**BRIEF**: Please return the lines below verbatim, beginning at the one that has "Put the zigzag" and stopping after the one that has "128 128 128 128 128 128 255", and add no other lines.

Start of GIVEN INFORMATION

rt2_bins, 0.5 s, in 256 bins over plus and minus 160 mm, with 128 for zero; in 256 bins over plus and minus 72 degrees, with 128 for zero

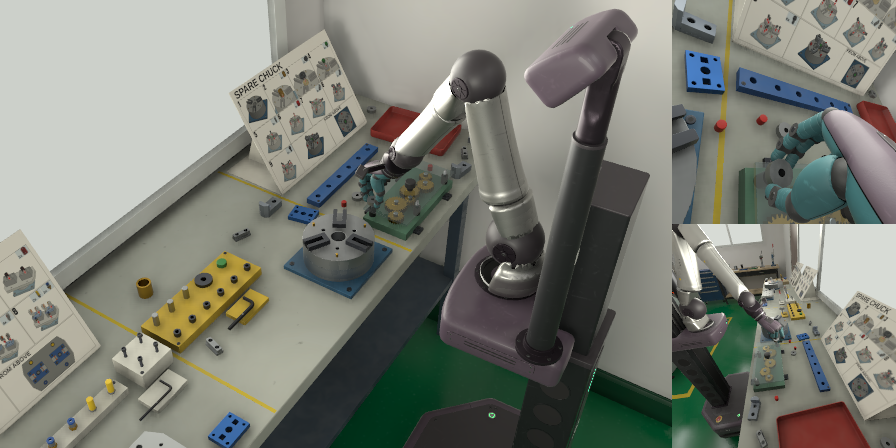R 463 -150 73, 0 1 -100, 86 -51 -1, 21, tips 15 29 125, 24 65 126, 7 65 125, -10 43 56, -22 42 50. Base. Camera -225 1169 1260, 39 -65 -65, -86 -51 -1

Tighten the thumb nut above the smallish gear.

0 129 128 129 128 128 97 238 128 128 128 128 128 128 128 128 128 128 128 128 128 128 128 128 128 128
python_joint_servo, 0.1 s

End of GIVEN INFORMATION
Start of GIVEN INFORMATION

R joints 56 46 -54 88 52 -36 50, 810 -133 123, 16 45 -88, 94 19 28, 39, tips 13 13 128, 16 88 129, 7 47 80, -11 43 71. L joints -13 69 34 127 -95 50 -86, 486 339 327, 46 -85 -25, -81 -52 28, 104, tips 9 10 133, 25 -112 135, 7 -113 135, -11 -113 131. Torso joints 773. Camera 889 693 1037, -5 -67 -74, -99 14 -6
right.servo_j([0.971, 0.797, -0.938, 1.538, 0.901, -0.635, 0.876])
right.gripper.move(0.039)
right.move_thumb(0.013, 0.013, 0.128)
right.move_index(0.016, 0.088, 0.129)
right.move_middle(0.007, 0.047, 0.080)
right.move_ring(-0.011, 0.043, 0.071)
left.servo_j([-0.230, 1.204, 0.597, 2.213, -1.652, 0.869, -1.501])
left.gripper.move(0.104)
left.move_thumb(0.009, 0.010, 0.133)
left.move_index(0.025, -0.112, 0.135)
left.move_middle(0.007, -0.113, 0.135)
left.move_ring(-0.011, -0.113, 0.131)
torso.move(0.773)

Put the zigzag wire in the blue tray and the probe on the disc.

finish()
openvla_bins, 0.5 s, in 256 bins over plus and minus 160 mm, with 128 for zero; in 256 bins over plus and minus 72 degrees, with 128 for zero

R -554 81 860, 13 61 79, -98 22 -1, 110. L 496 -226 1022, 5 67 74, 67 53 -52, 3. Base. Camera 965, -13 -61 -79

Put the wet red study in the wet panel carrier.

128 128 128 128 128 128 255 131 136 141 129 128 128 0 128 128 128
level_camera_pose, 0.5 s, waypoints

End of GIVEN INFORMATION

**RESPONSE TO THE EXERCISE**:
Put the zigzag wire in the blue tray and the probe on the disc.

finish()
openvla_bins, 0.5 s, in 256 bins over plus and minus 160 mm, with 128 for zero; in 256 bins over plus and minus 72 degrees, with 128 for zero

R -554 81 860, 13 61 79, -98 22 -1, 110. L 496 -226 1022, 5 67 74, 67 53 -52, 3. Base. Camera 965, -13 -61 -79

Put the wet red study in the wet panel carrier.

128 128 128 128 128 128 255 131 136 141 129 128 128 0 128 128 128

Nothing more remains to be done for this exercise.